Applications du NovaSeq 6000 :
L'adaptabilité du système NovaSeq 6000 permet une large gamme d'applications, englobant :
- Séquençage du génome entierExamen complet des génomes entiers crucial pour génétique des populationsla biologie évolutive et la recherche en génomique biomédicale.
- Séquençage de l'exomeSéquençage ciblé des exons de gènes pour identifier les variants codants associés à phénotypes et caractéristiques.
- Séquençage du transcriptome (RNA-Seq) : Acquérir des connaissances sur l'expression des gènes, découvrir de nouveaux transcrits et explorer la régulation et la fonction des gènes.
- ÉpigénomiquePlongée dans les altérations épigénétiques telles que la méthylation de l'ADN et les modifications des histones pour déchiffrer les mécanismes de régulation des gènes.
- Métagénomique: Enquête sur la diversité microbienne et les fonctions dans l'environnement et échantillons associés à l'hôte.
NovaSeq 6000 vs NovaSeq X Series (Comparaison rapide)
Comparez le débit, l'évolutivité et les types de projets les mieux adaptés pour choisir la bonne plateforme pour votre étude de séquençage.

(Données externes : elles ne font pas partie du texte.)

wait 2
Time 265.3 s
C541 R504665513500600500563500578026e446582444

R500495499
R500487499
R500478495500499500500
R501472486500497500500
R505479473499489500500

| Facteur de décision | NovaSeq 6000 | Série NovaSeq X |
|---|---|---|
| Meilleur ajustement | Séquençage à haut débit à lecture courte éprouvé pour de nombreuses études routinières et de grande envergure. | Ultra-haut débit de nouvelle génération pour des projets de très grande envergure et un rendement maximal. |
| Exécuter la sortie | Jusqu'à ~3 To par exécution (dépendant de la configuration) | Débit maximum par course plus élevé que le NovaSeq 6000 (dépendant du modèle/configuration) |
| Mise à l'échelle | Formats de cellules de flux multiples (SP/S1/S2/S4) pour des tailles d'étude flexibles | Conçu pour un évolutivité à haut débit pour de grandes cohortes et un traitement multi-échantillons étendu. |
| Gestion des données | Grandes ensembles de données ; flux de travail d'analyse à haut débit typiques | Ensembles de données très volumineux ; prévoir une augmentation du stockage/de la puissance de calcul et un redimensionnement des pipelines. |
| Quand choisir | Lorsque vous souhaitez des performances élevées avec des options de cellule d'écoulement flexibles. | Lorsque vous avez besoin d'un débit maximal et souhaitez minimiser le nombre de passes pour des projets très volumineux. |
Analyse comparative du NovaSeq 6000 et d'autres systèmes de séquençage
| Caractéristique | NovaSeq 6000 | HiSeq 2500 | MiSeq | NextSeq 500 |
|---|---|---|---|---|
| Débit | Ultra-haut (jusqu'à 3 To) | Élevé (jusqu'à 1 To) | Faible (jusqu'à 15 Go) | Moyen-haut (jusqu'à 120 Go) |
| Longueur de lecture | 50 points de base à 300 points de base | 50 points de base à 250 points de base | 50 points de base à 600 points de base | 75 points de base à 150 points de base |
| Temps d'exécution | Court (<48 heures) | Long (36 heures à 11 jours) | Court (de 4 à 55 heures) | Moyen (~29 heures) |
| Applications | Génomique, transcriptomiquerecherche sur le cancer | Génomique, transcriptomique, recherche sur le cancer | Petits génomes, séquençage de l'ARNr 16S, séquençage ciblé | Génomique, transcriptomique, séquençage ciblé |
| Débit d'échantillon | Élevé (plusieurs échantillons par course) | Moyen (plusieurs échantillons par course) | Faible (adapté à quelques échantillons) | Moyen-haut (plusieurs échantillons par course) |
| Coût de l'instrument | Élevé | Élevé | Bas | Moyen-haut |
| Coût de fonctionnement | Élevé | Élevé | Bas | Moyen |
| Qualité des données | Élevé (haute précision et cohérence) | Élevé (haute précision et cohérence) | Élevé (haute précision) | Élevé (haute précision et cohérence) |
Remarques :
Débit : La quantité de données générées par course de séquençage.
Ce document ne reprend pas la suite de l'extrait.